Let’s drink to that: Imported spirits in PHL to reach P50 billion by 2025


The consumption of imported alcoholic beverages in the Philippines is expected to reach P50 billion by 2025, according to a report by a global beverage alcohol data and intelligence firm.

IWSR Drinks Market Analysis noted that the imported spirits segment would be accounting for 35- percent market share in terms of retail sales value by 2025.

Consumption of spirits, in terms of retail sales value, is anticipated to grow at a compounded annual growth rate (CAGR) of 5.2 percent in 2021 to 2025, IWSR noted.

Broken down, the consumption of imported spirits is seen to grow quicker than the overall segment with a CAGR of 14.9 percent in the same period. The local spirits segment, meanwhile, is pegged at 1.3-percent CAGR during the five-year frame.

Last year, the Philippines booked P116.30 billion worth of retail sales value for spirits, which is better than P114.10 billion in 2019. IWSR noted that consumption of spirits in the country was only P91.70 billion in 2017.

The Lucio Co-owned Keepers Holdings Inc. has the lion’s share of imported spirits in the country at 74 percent by volume and 66.9 percent by retail sales. This is due to its pure third-party distribution arrangements and associated businesses with leading spirits brands.

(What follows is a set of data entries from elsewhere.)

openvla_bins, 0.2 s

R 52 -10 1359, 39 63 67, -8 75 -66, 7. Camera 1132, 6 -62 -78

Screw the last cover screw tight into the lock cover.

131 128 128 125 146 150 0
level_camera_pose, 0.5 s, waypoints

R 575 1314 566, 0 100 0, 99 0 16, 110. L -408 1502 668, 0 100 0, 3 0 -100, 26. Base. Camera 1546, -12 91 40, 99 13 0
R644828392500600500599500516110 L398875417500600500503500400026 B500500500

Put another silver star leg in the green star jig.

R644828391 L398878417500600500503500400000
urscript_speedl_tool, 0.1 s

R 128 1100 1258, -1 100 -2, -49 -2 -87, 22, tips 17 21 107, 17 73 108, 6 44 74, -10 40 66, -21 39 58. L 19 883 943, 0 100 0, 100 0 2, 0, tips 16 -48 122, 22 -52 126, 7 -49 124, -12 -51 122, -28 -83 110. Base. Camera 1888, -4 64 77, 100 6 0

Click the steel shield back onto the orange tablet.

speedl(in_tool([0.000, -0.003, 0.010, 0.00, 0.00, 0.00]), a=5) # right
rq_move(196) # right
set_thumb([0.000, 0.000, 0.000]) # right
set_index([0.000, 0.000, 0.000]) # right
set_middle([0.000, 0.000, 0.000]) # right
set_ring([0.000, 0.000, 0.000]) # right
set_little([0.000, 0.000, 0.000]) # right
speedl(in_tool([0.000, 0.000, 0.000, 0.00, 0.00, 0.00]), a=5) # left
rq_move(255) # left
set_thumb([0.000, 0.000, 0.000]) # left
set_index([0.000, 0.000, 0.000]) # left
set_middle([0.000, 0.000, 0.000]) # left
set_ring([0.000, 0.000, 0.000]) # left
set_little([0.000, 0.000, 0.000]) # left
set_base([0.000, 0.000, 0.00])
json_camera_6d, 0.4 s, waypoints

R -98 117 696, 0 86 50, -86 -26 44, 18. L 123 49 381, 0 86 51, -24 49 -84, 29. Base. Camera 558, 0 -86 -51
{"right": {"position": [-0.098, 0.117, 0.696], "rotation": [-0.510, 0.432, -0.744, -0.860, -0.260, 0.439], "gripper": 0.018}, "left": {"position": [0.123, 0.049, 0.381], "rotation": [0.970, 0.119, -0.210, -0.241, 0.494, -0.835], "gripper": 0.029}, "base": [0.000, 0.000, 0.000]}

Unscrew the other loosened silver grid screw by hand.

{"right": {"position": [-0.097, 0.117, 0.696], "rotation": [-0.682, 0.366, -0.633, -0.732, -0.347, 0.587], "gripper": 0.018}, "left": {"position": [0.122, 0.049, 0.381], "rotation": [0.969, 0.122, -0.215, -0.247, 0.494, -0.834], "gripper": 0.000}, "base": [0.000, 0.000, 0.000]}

Driven by Keepers’ primary brand Alfonso, the company expects that the anticipated growth in the imported spirits segment will bode well for its business and operations.

The liquor distribution firm recently filed a P7.5-billion follow-on offering with the Securities and Exchange Commission. It plans to issue 3 billion common shares for P2 to P2.5 apiece, proceeds of which will be used for strategic acquisition, product portfolio and distribution network expansion and working capital, among others.

This year, IWSR forecasts global beverage alcohol to grow by 2.9 percent and expects consumption to return to pre-pandemic level by 2023.

“Recovery will be boosted by the industry pivoting rapidly in key markets, the momentum of e-commerce and RTDs, and increasing sophistication of the at-home occasion in many markets,” the research firm stated.

Last year, global beverage alcohol volume declined by 6.2 percent as the operations of bars and restaurants were affected by the lockdown measures amid the pandemic, IWSR noted.

The ISWR database includes the global market of wine, spirits, beer, cider, and RTDs (ready-to-drink) by volume and value in 160 countries. It tracks overall consumption and trends at brand, price and category level.